ROW Data Types

A ROW data type is a complex data type that can store multiple data values within its ordered set of one or more fields. OneDB supports two categories of ROW data types: named ROW types that the CREATE ROW TYPE statement registers in the system catalog, and unnamed ROW types that ROW constructor expressions define.

You can use this syntax when you assign a ROW data type to a column or to an SPL variable.
Named and unnamed ROW data types

1 %Named ROW data type
1 %Unnamed ROW data type
Named ROW data type

1 ?  owner . row_type
Unnamed ROW data type

1  ROW?  ( + , field data_type )
Element Description Restrictions Syntax
data_type Data type of field Any built-in type except BYTE or TEXT, or a UDT that has a support function for bit-hashing Data Type
field Name of a field within row_type Must be unique among field names of the same ROW type Identifier
owner Authorization identifier of the owner of this ROW type In an ANSI-compliant database, the combination owner.row_type must be unique among data types in the database Owner name
row_type Named ROW type that CREATE ROW TYPE statement defined ROW type must exist in the database Identifier; Data Type

Named ROW types

You can assign a named ROW type to a table, to a column, or to an SPL variable.

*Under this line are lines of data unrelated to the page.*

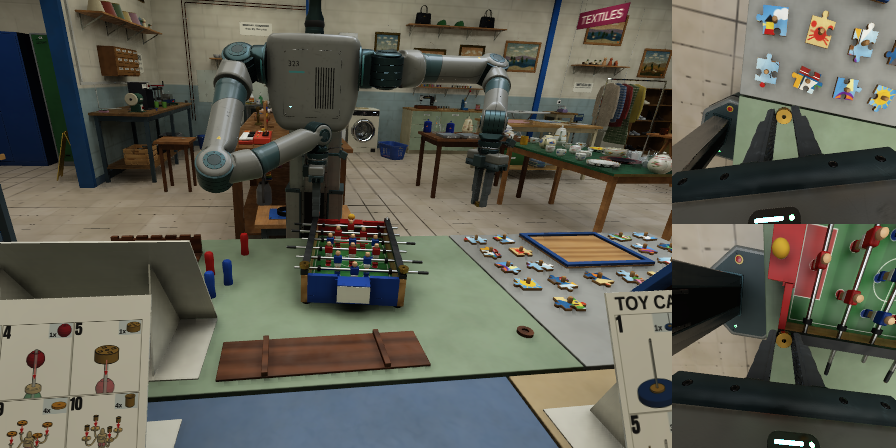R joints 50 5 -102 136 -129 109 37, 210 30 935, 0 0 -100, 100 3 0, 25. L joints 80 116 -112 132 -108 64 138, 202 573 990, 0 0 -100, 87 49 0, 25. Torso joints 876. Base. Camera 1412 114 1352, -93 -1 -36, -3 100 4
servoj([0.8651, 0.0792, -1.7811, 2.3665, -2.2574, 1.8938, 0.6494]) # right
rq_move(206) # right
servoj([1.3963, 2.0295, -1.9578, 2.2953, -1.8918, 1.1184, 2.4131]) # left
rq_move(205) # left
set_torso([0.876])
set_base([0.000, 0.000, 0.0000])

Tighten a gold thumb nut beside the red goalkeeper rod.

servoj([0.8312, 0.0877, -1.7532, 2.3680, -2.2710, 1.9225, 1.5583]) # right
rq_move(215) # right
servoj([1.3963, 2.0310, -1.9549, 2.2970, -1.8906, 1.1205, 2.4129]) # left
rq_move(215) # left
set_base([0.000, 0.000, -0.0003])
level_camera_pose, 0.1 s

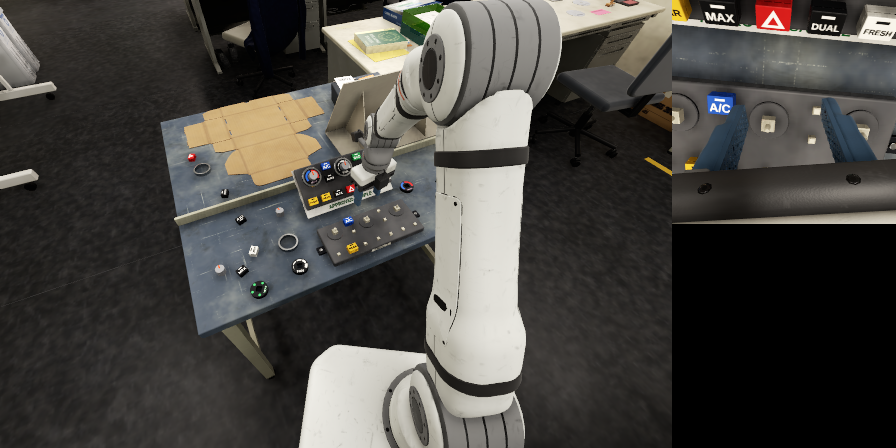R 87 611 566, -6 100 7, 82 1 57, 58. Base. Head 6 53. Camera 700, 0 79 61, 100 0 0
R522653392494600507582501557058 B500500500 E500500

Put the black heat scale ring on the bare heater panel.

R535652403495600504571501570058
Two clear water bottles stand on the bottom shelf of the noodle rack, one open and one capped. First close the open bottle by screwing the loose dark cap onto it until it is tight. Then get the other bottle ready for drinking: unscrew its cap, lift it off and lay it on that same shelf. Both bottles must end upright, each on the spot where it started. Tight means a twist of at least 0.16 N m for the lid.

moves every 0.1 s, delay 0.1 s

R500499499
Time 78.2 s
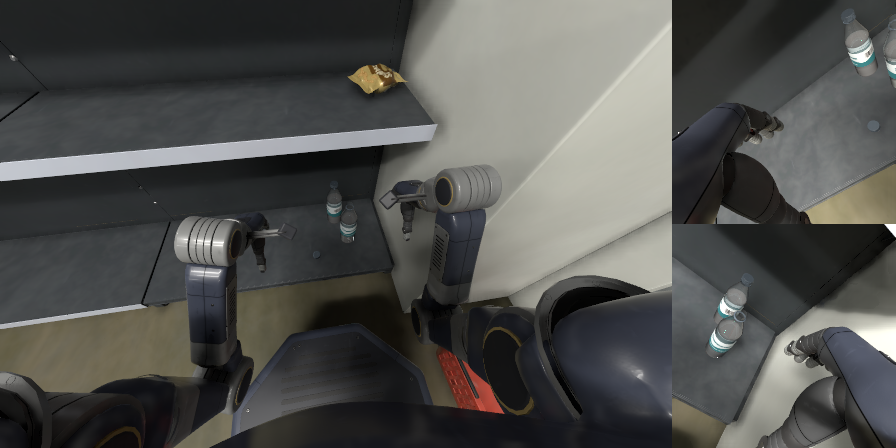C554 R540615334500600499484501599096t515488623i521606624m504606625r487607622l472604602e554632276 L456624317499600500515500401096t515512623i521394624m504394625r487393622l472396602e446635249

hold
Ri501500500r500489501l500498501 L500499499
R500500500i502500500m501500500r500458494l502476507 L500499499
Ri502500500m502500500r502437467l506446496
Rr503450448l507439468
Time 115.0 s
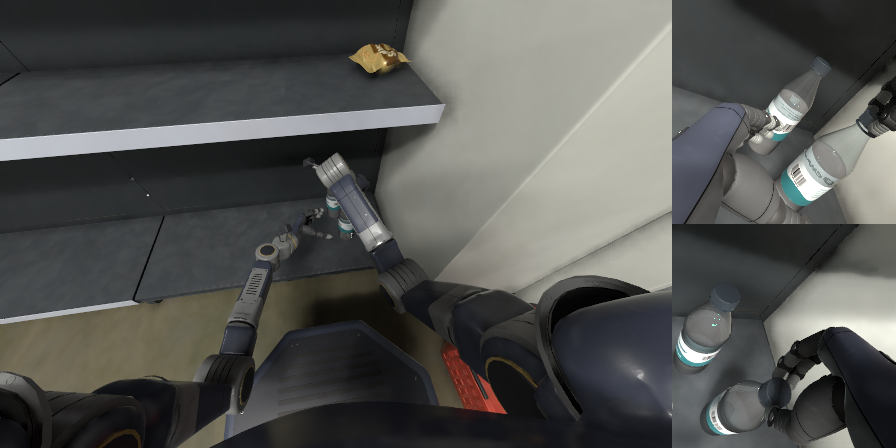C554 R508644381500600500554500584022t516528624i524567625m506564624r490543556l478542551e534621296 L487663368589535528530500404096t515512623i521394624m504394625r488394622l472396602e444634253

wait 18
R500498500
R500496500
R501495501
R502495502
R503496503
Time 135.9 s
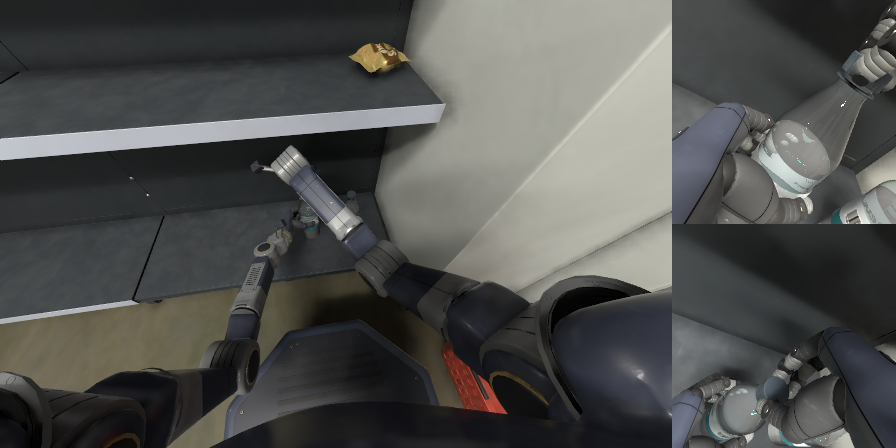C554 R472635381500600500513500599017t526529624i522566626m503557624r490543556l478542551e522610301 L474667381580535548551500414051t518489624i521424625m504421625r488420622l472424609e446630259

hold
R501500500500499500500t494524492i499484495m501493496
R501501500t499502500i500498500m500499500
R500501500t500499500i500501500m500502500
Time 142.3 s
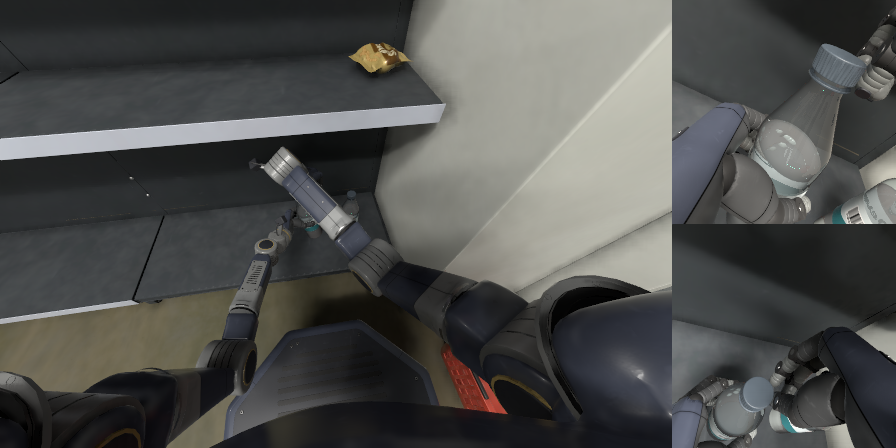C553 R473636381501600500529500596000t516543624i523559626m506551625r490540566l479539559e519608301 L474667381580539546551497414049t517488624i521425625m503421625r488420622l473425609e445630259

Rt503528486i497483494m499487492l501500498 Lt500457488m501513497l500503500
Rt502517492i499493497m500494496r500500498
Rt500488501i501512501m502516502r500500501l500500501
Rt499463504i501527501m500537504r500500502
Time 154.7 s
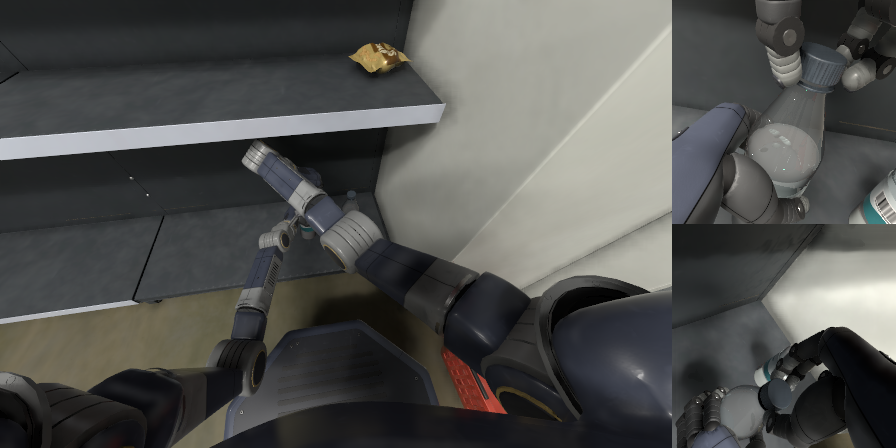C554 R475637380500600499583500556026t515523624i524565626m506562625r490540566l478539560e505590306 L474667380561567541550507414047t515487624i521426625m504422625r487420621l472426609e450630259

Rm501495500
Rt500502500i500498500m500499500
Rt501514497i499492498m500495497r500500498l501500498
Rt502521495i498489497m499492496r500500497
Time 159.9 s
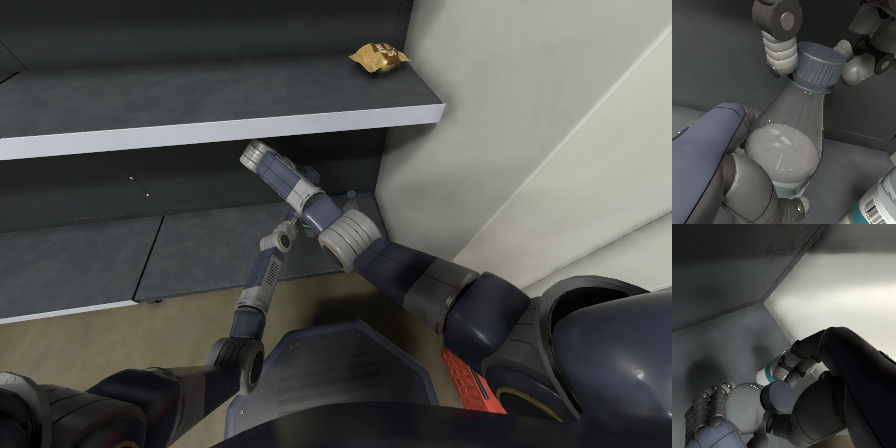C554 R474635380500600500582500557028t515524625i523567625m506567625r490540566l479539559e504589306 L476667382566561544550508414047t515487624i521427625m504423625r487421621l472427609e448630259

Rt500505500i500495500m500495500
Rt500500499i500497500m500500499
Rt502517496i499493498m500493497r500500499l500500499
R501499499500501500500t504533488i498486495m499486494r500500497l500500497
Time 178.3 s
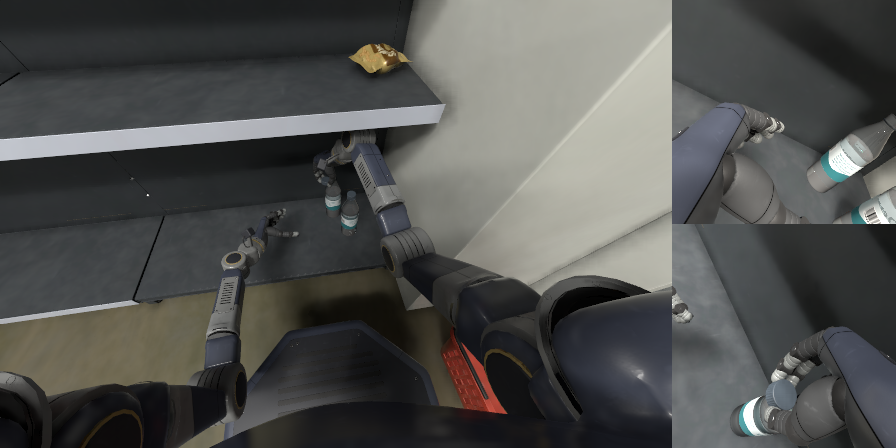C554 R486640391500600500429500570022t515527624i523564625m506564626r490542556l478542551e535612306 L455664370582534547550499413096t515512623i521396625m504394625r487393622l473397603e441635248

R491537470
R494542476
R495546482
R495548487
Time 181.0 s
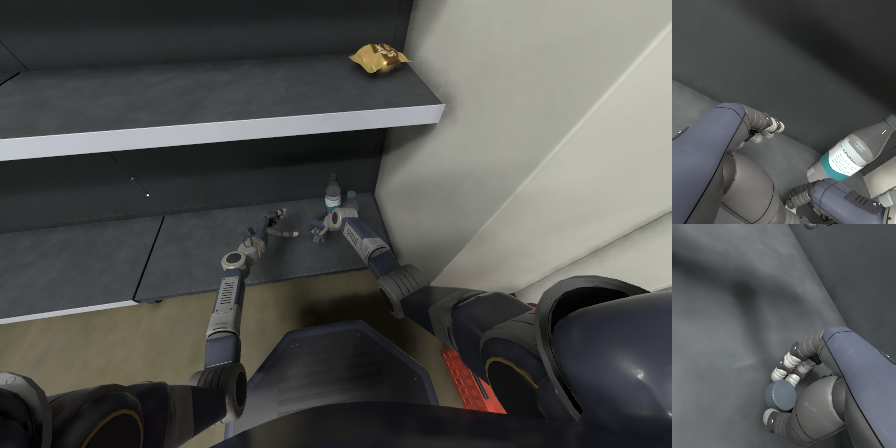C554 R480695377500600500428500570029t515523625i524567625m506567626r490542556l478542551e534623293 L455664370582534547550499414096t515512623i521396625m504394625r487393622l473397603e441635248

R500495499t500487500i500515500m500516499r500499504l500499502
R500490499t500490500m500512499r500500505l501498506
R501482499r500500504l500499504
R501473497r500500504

A named ROW type must already exist in the database before you can use it in any of the following contexts:
  • to create a typed table
  • to define a column
  • to define an SPL variable of a named ROW type.
A field in a named ROW type can be another existing named ROW type, as in this example:
CREATE ROW TYPE row_t ( w INT, y INT); 
CREATE ROW TYPE rowspace_t ( u INT, v row_t, z DATE);
Each row of the named ROW type rowspace_t can stores three INT values and one DATE value, but two of those INT values are in the field of ROW type row_t.

To specify a named ROW data type in an ANSI-compliant database, you must qualify the row_type with its owner name, if you are not the owner of row_type.

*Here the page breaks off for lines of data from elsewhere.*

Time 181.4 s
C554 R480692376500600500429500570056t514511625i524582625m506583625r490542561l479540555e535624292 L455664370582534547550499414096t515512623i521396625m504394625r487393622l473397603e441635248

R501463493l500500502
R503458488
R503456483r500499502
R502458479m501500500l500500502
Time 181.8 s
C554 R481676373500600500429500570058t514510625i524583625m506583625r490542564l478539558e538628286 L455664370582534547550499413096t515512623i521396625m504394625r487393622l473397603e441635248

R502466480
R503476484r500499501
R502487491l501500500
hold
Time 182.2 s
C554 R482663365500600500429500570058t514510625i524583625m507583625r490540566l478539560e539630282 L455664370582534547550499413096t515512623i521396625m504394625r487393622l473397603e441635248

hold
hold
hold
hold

A named ROW type can be the child of a supertype within a data type hierarchy, from which it inherits the field data types of its parent ROW type, or it can have no parent supertype. For the DDL syntax to create a new named ROW data type, see CREATE ROW TYPE statement.

Unnamed ROW types

An unnamed ROW data type is identified by its structure, which specifies fields that you create with its ROW constructor. For the syntax of unnamed ROW constructors, see Constructor Expressions.

You can define a column or an SPL variable as an unnamed ROW data type.

If you omit the field list of the ROW constructor when the DEFINE statement of SPL declares an SPL variable as an unnamed ROW data type, the new variable has a generic ROW data type, to which the SPL routine can assign the field values of any ROW data type. For the syntax to declare SPL variables as ROW data types, see Subset of Complex Data Types.

Restrictions on ROW types

Columns in database tables cannot be generic ROW types.

An SPL variable declared as a generic ROW data type cannot return the result of an SQL routine. Before you can use a ROW type variable in an SPL routine, you must initialize the row variable with a LET statement or with a SELECT INTO statement.

Fields in a ROW data type cannot include TEXT or BYTE data types. Fields in ROW types also cannot be user-defined types (UDTs) that are not bit-hashable using the built-in hashing function of the database server.

Because of the maximum row size limit of 32,767 bytes, a single table cannot be created with more than approximately 195 ROW type columns.